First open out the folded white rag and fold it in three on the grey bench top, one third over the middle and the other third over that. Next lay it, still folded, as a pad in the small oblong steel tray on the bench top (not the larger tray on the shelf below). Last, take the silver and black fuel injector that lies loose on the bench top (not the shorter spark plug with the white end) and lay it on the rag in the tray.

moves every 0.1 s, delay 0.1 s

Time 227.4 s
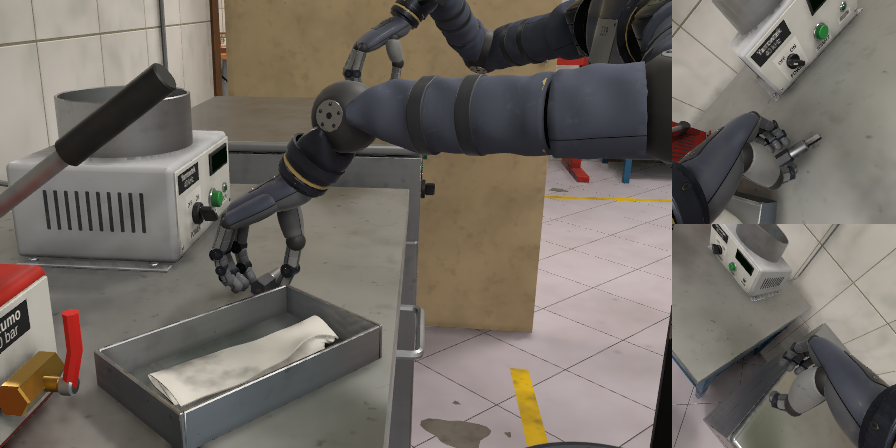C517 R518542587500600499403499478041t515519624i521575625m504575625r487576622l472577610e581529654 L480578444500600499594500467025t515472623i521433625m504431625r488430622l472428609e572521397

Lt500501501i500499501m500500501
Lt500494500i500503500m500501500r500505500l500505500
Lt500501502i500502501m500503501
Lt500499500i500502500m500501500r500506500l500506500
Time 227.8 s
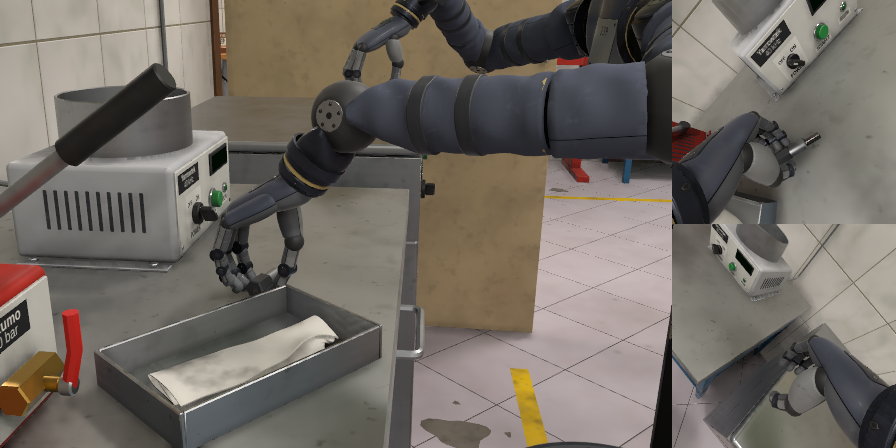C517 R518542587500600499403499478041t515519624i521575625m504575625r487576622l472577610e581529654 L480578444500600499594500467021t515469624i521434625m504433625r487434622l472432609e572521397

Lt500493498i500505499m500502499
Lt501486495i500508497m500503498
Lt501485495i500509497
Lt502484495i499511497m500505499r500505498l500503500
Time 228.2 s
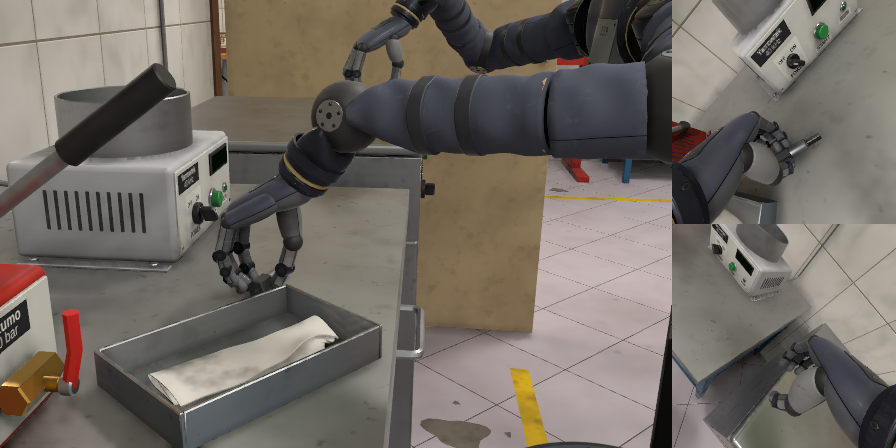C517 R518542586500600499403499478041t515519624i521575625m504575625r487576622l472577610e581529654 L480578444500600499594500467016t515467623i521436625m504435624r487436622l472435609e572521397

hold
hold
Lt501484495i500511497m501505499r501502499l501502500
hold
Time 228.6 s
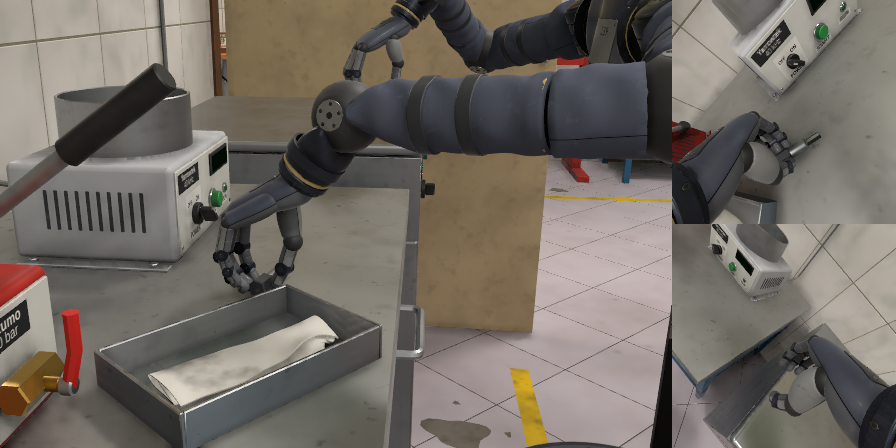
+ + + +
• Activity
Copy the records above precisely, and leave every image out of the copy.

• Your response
First open out the folded white rag and fold it in three on the grey bench top, one third over the middle and the other third over that. Next lay it, still folded, as a pad in the small oblong steel tray on the bench top (not the larger tray on the shelf below). Last, take the silver and black fuel injector that lies loose on the bench top (not the shorter spark plug with the white end) and lay it on the rag in the tray.

moves every 0.1 s, delay 0.1 s

Time 227.4 s
C517 R518542587500600499403499478041t515519624i521575625m504575625r487576622l472577610e581529654 L480578444500600499594500467025t515472623i521433625m504431625r488430622l472428609e572521397

Lt500501501i500499501m500500501
Lt500494500i500503500m500501500r500505500l500505500
Lt500501502i500502501m500503501
Lt500499500i500502500m500501500r500506500l500506500
Time 227.8 s
C517 R518542587500600499403499478041t515519624i521575625m504575625r487576622l472577610e581529654 L480578444500600499594500467021t515469624i521434625m504433625r487434622l472432609e572521397

Lt500493498i500505499m500502499
Lt501486495i500508497m500503498
Lt501485495i500509497
Lt502484495i499511497m500505499r500505498l500503500
Time 228.2 s
C517 R518542586500600499403499478041t515519624i521575625m504575625r487576622l472577610e581529654 L480578444500600499594500467016t515467623i521436625m504435624r487436622l472435609e572521397

hold
hold
Lt501484495i500511497m501505499r501502499l501502500
hold
Time 228.6 s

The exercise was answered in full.